4 stars 4 forks source link

Hi, I've been trying to make use of the package on the operando fuel cell dataset provided by TomoBank HERE, just below the foam data that was demonstrated in the Nikitin et al. paper. The dataset has the dimensions (ntheta, nz, n) = (18060, 1100, 1440), with ntheta = nprojections ntimesteps = 301 60. The sample recon script provided HERE circumvents limited RAM issues for the Tomopy/ASTRA Toolbox recon algorithms by processing the dataset in chunks of 8 sinograms/slices at a time, i.e. (18060, 8, 1440) per iteration. This has worked fine with the CUDA-accelerated iterative SIRT/MLEM algorithms.

I've adapted the now-deprecated rectv parts of script to the current build of rectv_gpu and am attempting to run it on a 16GB Tesla V100 (50+ GB of RAM). However, even down to a chunk size of 1, I'm still maxing out my GPU memory and getting a "Segmentation fault (core dumped)" error at the rectv_gpu.Solver.recon step, so I'm considering batching by time steps as well to further minimize the memory issue. Also, when I do get outputs, they're all-zeros or black output images. For reference, I've tested the foam data notebook example and it works fine.

Am I doing anything wrong in the workflow below? Would batching by time steps affect the performance of this algorithm if I technically have motion at all timesteps? And if not, any suggestions for what I should be doing instead?

h5name = "fuelcell_i2.h5"
nproj = 301
ntimesteps = 60
rot_center = 702
chunksize = 2
frame = 0

data_size = get_dx_dims(h5name, 'data')

# Select sinogram range to reconstruct.
sino_start = 0
sino_end = data_size[1]

# Split sinograms into chunks to reconstruct to accommodate limited RAM
chunks = int(data_size[1] / chunksize) 
nSino_per_chunk = (sino_end - sino_start) / chunks

strt = 0
for iChunk in range(0, chunks):
    sino_chunk_start = sino_start + nSino_per_chunk * iChunk 
    sino_chunk_end = sino_start + nSino_per_chunk * (iChunk+1)

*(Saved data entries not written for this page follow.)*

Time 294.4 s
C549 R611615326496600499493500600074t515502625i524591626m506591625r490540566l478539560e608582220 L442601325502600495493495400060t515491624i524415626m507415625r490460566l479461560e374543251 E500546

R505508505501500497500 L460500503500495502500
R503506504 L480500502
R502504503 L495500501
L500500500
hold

    if sino_chunk_end > sino_end: 
        break

    sino = (int(sino_chunk_start), int(sino_chunk_end)))            

    proj, flat, dark, theta = dxchange.read_aps_32id(h5fname, sino=sino)

    if int(frame - ntimesteps)>0:
        proj = proj[(frame - ntimesteps // 2) * nproj:(frame + \
                           ntimesteps / 2) * nproj, :, :]

    data = tomopy.normalize(proj, flat, dark, cutoff=1.4)
    data = tomopy.minus_log(data)
    data = tomopy.remove_nan(data, val=0.0)
    data = tomopy.remove_neg(data, val=0.00)
    data[np.where(data == np.inf)] = 0.00

    theta = np.linspace(0, np.pi * ntimesteps, nproj * ntimesteps, endpoint=False)

    [ntheta, nz, n] = data.shape
    lambda0 = pow(2,-9)
    lambda1 = pow(2,2)
    niter = 16
    titer = 4
    nzp = 1
    ngpus = 1
    m = ntimesteps  # number of basis functions

    # reorder input data to (nz, ntheta, n) for compatibility
    data = data.swapaxes(0, 1)  

    cl = rectv_gpu.Solver(n, theta, m, nz, nzp, ngpus)
    rtv = cl.recon(data, theta, phi, rot_center=rot_center, lambda0=lambda0, 
                            lambda1=lambda1, niter=niter, titer=titer)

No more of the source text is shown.